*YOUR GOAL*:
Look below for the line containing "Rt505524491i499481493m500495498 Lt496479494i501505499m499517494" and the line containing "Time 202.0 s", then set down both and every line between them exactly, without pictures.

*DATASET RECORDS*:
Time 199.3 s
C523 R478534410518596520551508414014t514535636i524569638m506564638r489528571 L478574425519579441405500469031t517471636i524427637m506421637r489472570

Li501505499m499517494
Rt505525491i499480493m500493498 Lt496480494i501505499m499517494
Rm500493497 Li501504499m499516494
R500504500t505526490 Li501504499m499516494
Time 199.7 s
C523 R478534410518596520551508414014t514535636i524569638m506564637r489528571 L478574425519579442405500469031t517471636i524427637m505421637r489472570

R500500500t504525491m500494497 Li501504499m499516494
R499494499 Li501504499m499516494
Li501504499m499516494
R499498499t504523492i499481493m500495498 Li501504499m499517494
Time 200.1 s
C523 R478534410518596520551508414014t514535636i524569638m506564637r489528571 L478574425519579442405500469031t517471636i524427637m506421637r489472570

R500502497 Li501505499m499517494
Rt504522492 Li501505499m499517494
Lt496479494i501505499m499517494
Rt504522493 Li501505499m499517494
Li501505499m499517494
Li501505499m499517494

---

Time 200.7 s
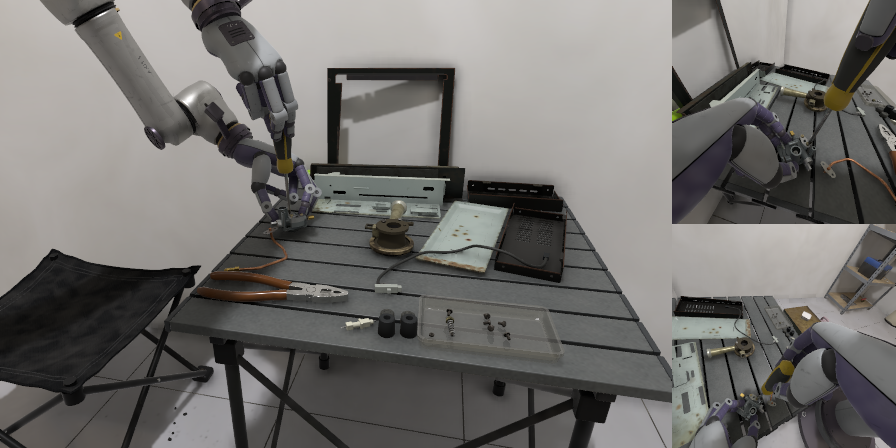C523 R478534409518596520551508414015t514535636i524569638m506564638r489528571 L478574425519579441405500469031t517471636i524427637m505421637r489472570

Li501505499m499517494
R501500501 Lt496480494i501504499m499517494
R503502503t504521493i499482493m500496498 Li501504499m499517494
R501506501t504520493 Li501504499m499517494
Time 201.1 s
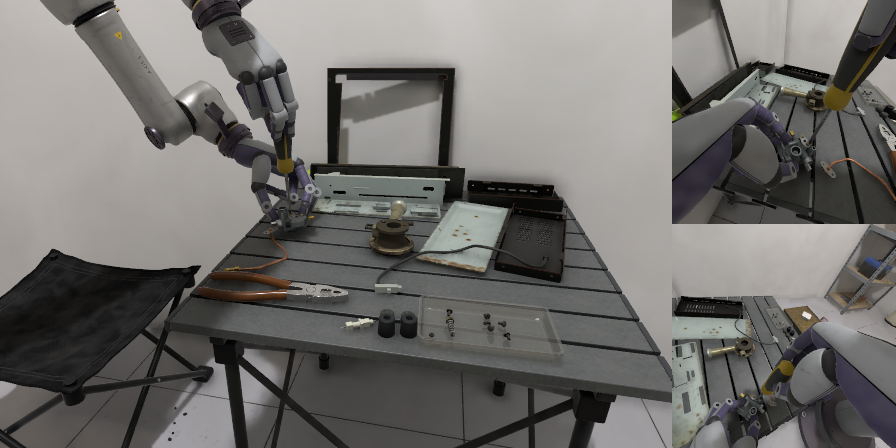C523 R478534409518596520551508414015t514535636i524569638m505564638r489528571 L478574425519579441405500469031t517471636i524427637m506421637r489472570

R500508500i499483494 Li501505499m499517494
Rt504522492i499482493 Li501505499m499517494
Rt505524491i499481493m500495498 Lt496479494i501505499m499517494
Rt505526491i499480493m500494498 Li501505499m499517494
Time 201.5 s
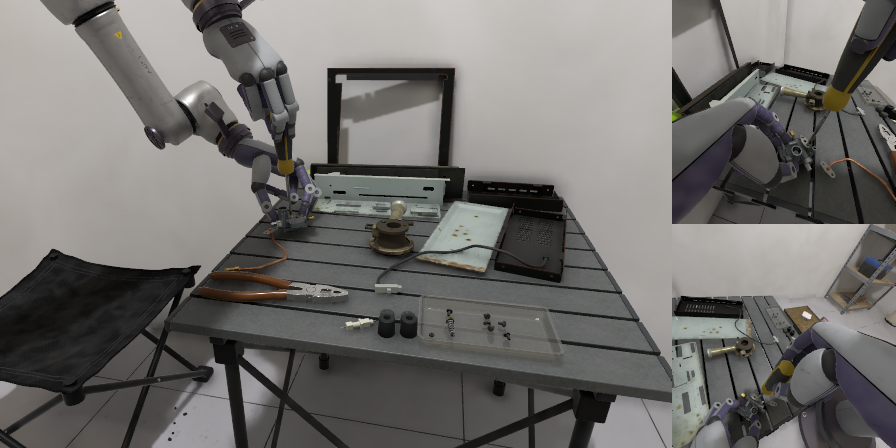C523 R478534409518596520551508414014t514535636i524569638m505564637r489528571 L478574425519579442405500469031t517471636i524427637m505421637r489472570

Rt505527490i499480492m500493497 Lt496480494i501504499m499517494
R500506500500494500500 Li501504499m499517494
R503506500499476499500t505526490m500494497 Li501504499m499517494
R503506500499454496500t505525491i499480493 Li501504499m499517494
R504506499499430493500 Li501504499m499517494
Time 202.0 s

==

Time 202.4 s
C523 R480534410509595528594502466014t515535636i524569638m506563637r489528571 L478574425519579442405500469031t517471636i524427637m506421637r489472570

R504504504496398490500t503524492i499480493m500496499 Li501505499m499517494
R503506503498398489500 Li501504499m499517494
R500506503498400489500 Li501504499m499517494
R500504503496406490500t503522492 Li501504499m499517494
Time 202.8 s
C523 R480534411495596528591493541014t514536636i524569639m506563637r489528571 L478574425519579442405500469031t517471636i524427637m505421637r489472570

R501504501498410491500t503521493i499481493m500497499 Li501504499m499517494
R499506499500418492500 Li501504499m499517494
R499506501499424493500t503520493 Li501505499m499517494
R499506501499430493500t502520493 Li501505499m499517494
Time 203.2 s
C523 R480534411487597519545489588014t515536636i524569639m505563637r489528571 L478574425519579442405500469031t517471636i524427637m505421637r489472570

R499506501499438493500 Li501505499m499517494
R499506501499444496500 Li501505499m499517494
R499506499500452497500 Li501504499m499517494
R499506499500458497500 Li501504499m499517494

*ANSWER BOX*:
Rt505524491i499481493m500495498 Lt496479494i501505499m499517494
Rt505526491i499480493m500494498 Li501505499m499517494
Time 201.5 s
C523 R478534409518596520551508414014t514535636i524569638m505564637r489528571 L478574425519579442405500469031t517471636i524427637m505421637r489472570

Rt505527490i499480492m500493497 Lt496480494i501504499m499517494
R500506500500494500500 Li501504499m499517494
R503506500499476499500t505526490m500494497 Li501504499m499517494
R503506500499454496500t505525491i499480493 Li501504499m499517494
R504506499499430493500 Li501504499m499517494
Time 202.0 s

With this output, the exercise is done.